Das stimmt. Es ist aber so, dass man dabei Äpfel und Birnen miteinander vergleicht. Natürlich lässt sich anhand von Versicherungsbilanzen die Schadensumme vergleichen. Allerdings war "Kyrill" ein klassischer Winterorkan. Die Vegetation war unbelaubt, die Angriffsfläche der Bäume somit deutlich geringer. Wäre "Kyrill" auf die Vegetation im Juni getroffen, dann hätten die Schäden ein ganz anderes Maß angenommen. Auf der anderen Seite hatten wir "Kyrill" deutlich früher in der Vorhersage. Schon Tage vorher wussten wir in etwa, was kommt. Bei den Pfingstunwettern war natürlich auch das Potenzial erkennbar. Nur muss es für konkrete Warnungen erst einmal mit den Gewittern losgehen. Hier haben die Warnungen deutlich weniger Vorlauf. Hinzu kommt, dass es natürlich gerade zu Pfingsten viel mehr Außenveranstaltungen gab als im Winter. Schlussendlich: beide Ereignisse waren verheerend, sind aber nur bedingt miteinander vergleichbar.

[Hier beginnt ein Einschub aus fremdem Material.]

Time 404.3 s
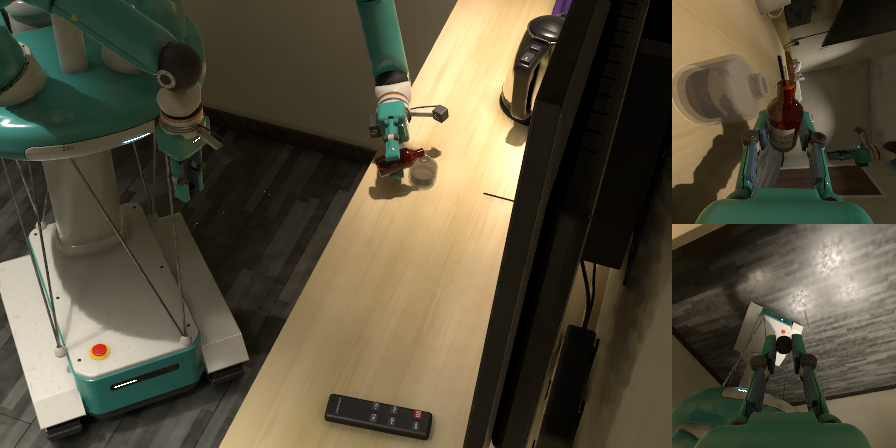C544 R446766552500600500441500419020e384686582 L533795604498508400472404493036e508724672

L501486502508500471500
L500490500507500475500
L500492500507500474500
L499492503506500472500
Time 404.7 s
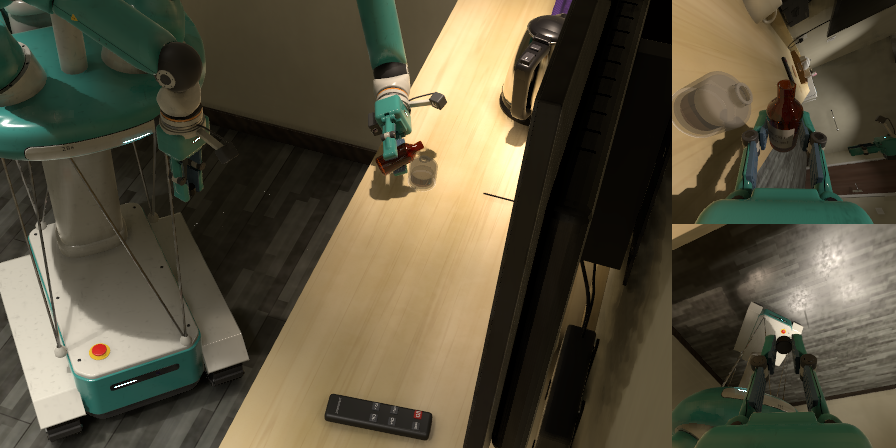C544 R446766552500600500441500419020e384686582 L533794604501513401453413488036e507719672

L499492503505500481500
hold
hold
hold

Damit kommen wir doch direkt zum nächsten Großereignis: Die Fussball-WM startet. Was macht das Wetter zum Eröffnungsspiel?
Der Donnerstag bringt uns häufig einen freundlichen und trockenen Mix aus Sonne und Wolken. Einzig im Süden von Baden-Württemberg und Bayern sind noch kräftige Schauer und Gewitter zu erwarten. Insgesamt nimmt die Unwettergefahr aber schon deutlich ab. Dementsprechend sind auch die Temperaturen weniger hoch. Im Norden sind es oft 19 bis 25 Grad. Im Süden sind es dagegen häufig 24 bis 30 Grad. Und besonders in der Gewitterluft bleibt es noch recht schwül. Im übrigen Land heißt es aber: durchlüften. Zumal auch die Nächte wieder frischer werden.
Wie frisch?
Eher so im Bereich von 10 bis 16 Grad. Das ist doch von den tropischen Nächten, die es zuletzt gab, einige Grade entfernt.
Was bringen uns der Freitag und das Wochenende?
Am Freitag sind von den Alpen bis zum Südschwarzwald sowie in Küstennähe noch einzelne Schauer drin, die im Süden auch von Gewittern begleitet sein können. Dabei bleibt es beim Süd-Nord-Gefälle der Temperaturen von 29 Grad am Oberrhein bis 20 Grad an Nord- und Ostsee. Samstag ziehen von Nordwesten leider verbreitet neue Schauer auf und die Temperaturen gehen etwas zurück. Dafür wird der Sonntag wieder freundlicher und die Schauer klingen mehrheitlich ab. Die Temperaturen verbleiben aber leider unter der Sommermarke. Im Südwesten sind es Höchstwerte von 23 Grad. Der große Rest bekommt oft nur 16 bis 21 Grad. Dafür gilt aber eben auch: keine Hitze, keine neuen Unwetter.
Ein bisschen Sommer wäre aber schon schön. Bringt uns die kommende Woche denn mehr davon?
Das ist leider noch recht unsicher. Am wahrscheinlichsten ist es, dass der Südwesten in den Bereich der Sommermarke von 25 Grad kommt. Ansonsten dürfte es wechselhaft und kühler in den neue Woche gehen. Allerdings bestehen durchaus Chancen, dass sich im Laufe der Woche ein neues Hoch bei uns breit macht. Eine neue Hitzewelle sehe ich hingegen momentan noch nicht.